Contestant number one is a woman who has lost a lot of weight. Too much. In the right light, you can see the bones under her skin.
Number two has eyes the faded blue of a desert sky, all wide open plains and endless vistas.
Number three’s hands are large, with blunt, short fingers and scarred palms. You wouldn’t think they’d be capable of the kind of delicate work he’s known for.
Number four is dark: not just skin and hair, but eyes, too. The irises and the pupils blend together, making her look either unearthly or concussed, depending on the context.
Number five is…nothing. Nothing stands out. You would pass him in a crowd and never remember he was there. Which is just how he likes it.
Number six has curly, reddish-gold hair that almost glows in the sunlight. It’s beautiful, and she hates it.
Number seven is a big man, but he moves like a small one: all enthusiasm and quick gestures. It can be unnerving.

That’s mine. Now show me yours.

*I love running, but even I’m not crazy enough to run on solid sheets of ice.

Height, Weight, and Genital Size: How To Write More Effective Character Descriptions

The first thing I noticed was that he had a bat on his underwear… (Photo Credit for this awesome thing: Alexandre Dulaunoy via Flickr)

Here’s a thing: I usually don’t know what my characters look like until after the zero draft.

Weird, right? A lot of writers and writing guides will get all up into the physical descriptions. I can understand the reasoning: it makes the characters more concrete, gives them a toehold in reality. And I’m definitely not a fan of those stories where the characters are deliberately not described so that the reader can imagine themselves in their place or some bullshit. If you’re slipping inside the skin of one of my characters, bring some disinfectant. And the ingredients for an exorcism.
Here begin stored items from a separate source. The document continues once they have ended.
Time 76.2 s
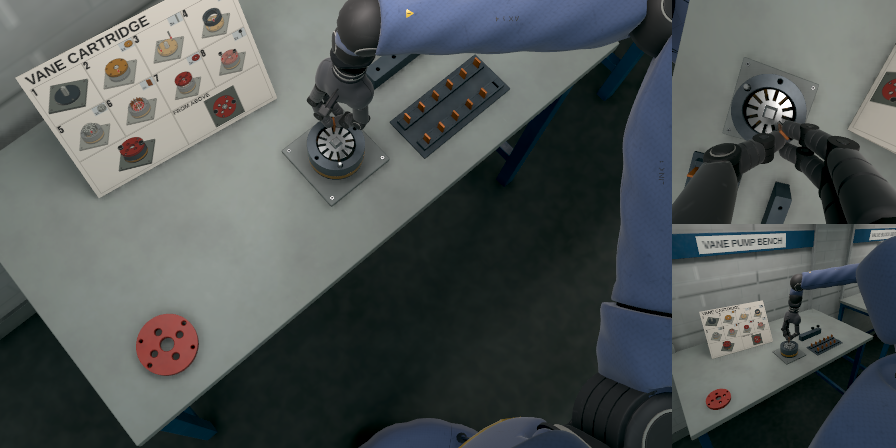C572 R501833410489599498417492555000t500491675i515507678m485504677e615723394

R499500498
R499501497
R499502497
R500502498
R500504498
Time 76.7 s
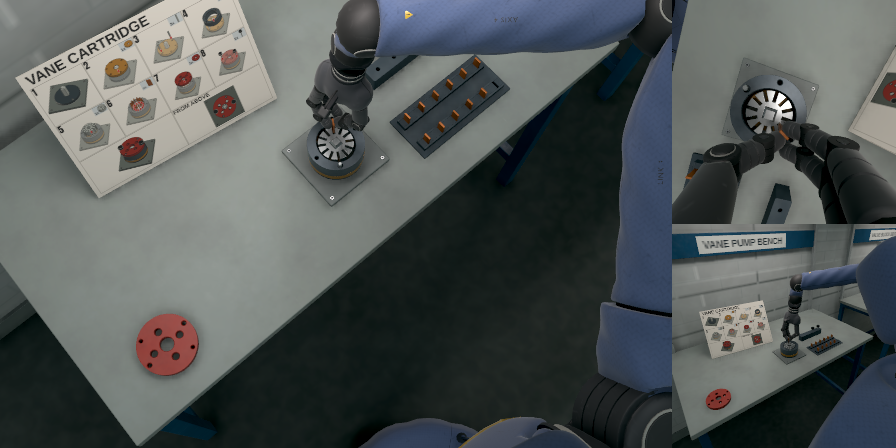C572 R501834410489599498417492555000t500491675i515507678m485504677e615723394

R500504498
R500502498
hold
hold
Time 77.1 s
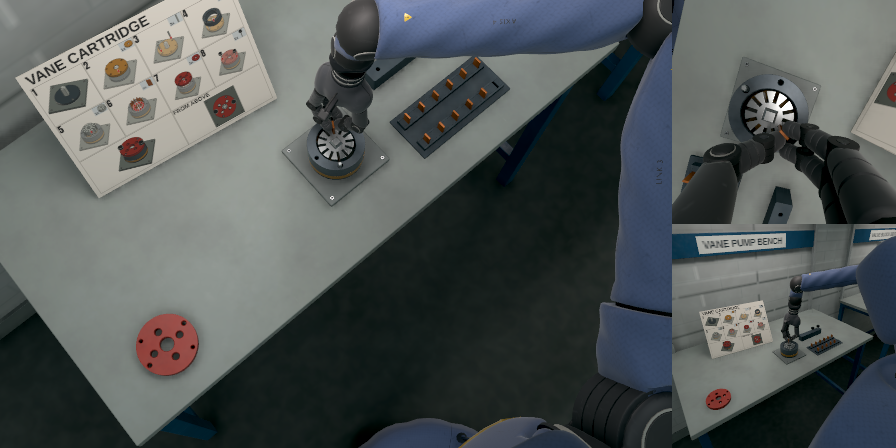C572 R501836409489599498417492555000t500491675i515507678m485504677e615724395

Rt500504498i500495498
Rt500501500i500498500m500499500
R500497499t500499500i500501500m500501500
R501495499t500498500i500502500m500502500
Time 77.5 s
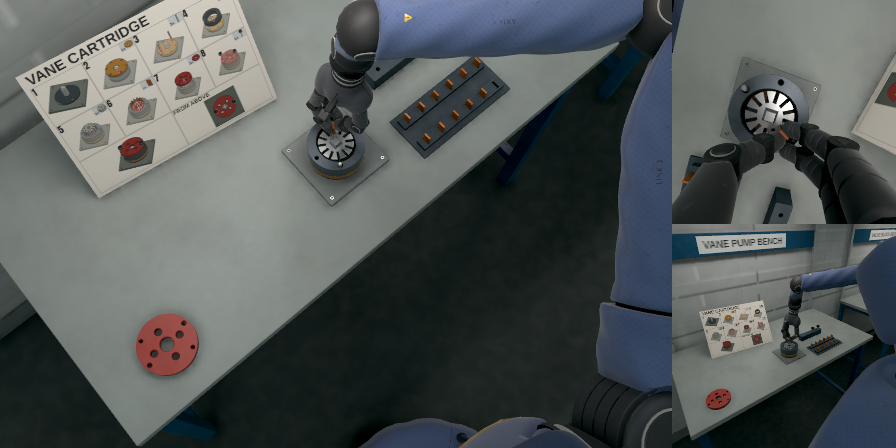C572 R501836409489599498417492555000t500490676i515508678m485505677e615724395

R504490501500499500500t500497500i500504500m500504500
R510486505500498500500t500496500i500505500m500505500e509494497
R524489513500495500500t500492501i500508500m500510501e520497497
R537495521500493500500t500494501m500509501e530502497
No, I don’t give much thought to physical descriptions until after the zero draft because I’m too busy finding out who they are to give a damn what they look like.
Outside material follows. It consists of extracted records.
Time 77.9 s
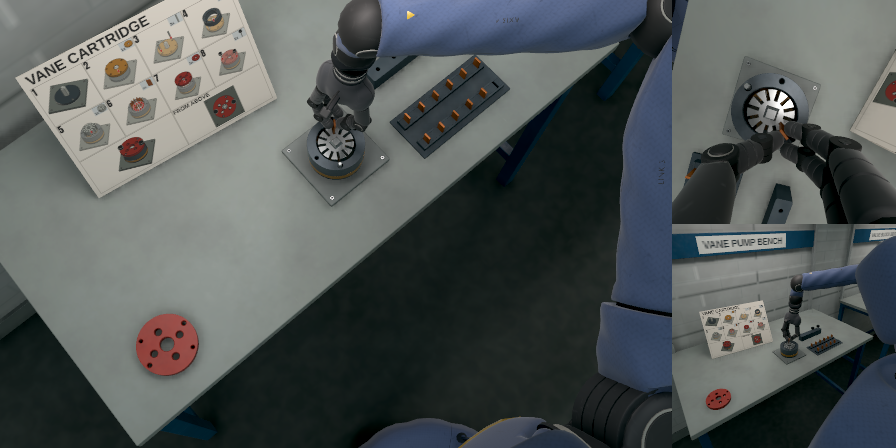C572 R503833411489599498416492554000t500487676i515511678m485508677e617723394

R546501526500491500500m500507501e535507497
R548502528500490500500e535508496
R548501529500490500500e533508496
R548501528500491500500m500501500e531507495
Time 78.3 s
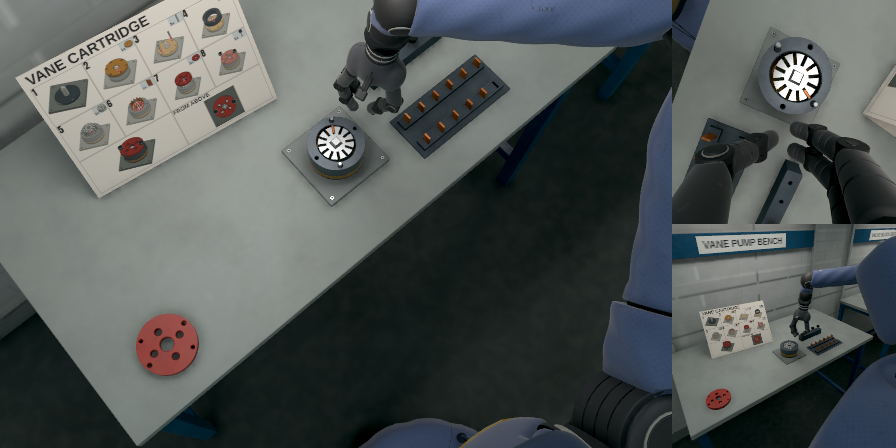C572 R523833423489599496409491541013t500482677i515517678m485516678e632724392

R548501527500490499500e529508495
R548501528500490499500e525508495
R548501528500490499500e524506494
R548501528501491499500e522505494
During that zero draft, there are two things I concentrate on when it comes to characters: personality and voice. Which is really one thing, since how they speak is an extension of who they are.  So the only physical things I put in are the ones that are integral to either who they are or what happens. If a dude is missing an eye, that’s probably going to come up.*

Think of it like running through the story: all I notice is the important stuff. The things that jump out at me. His eyes. The way she smiles. Those hands, long-fingered and slender and fragile. Then later, I’ll go back and add in some of the other details, if I need to.

My general rule is as follows: imagine you have just seen this person across a crowded coffee shop. What is the one detail that jumps out at you? How they dress? A particular hairstyle? A face tattoo? Other details can be dropped in as necessary, but one striking thing should be the dominant feature. After all, after meeting someone for the first time, how many of you remember their exact hair colour? Whether or not they had freckles? What their nails looked like? Chances are that you will notice the thing that is unusual. The arrogant man with the bloody, close-bitten nails. The woman with two different colour eyes. The punk kid with the foot high bright pink mohawk. And if there’s nothing unusual, that’s a characteristic, too.

For example, throughout the entire zero draft, there was really only one detail I knew about one of my main characters: the colour of his eyes. They’re brown, not dark like the earth but a golden-tinged honey brown, all warmth and light. A boy’s eyes in a killer’s face.

And that was all I needed. Stuff like hair colour wasn’t as important because it didn’t tell me anything about that guy. Now, I’m putting in a few of those details, because I’m editing my way towards a complete sensory experience, but they’re still less important than that single detail.

Next time you get the urge to put in everything from exact height to genital size, ask yourself this: if your characters had a single defining physical characteristic, what would it be? And why?

*If only because it’ll be easier for people to sneak up on him.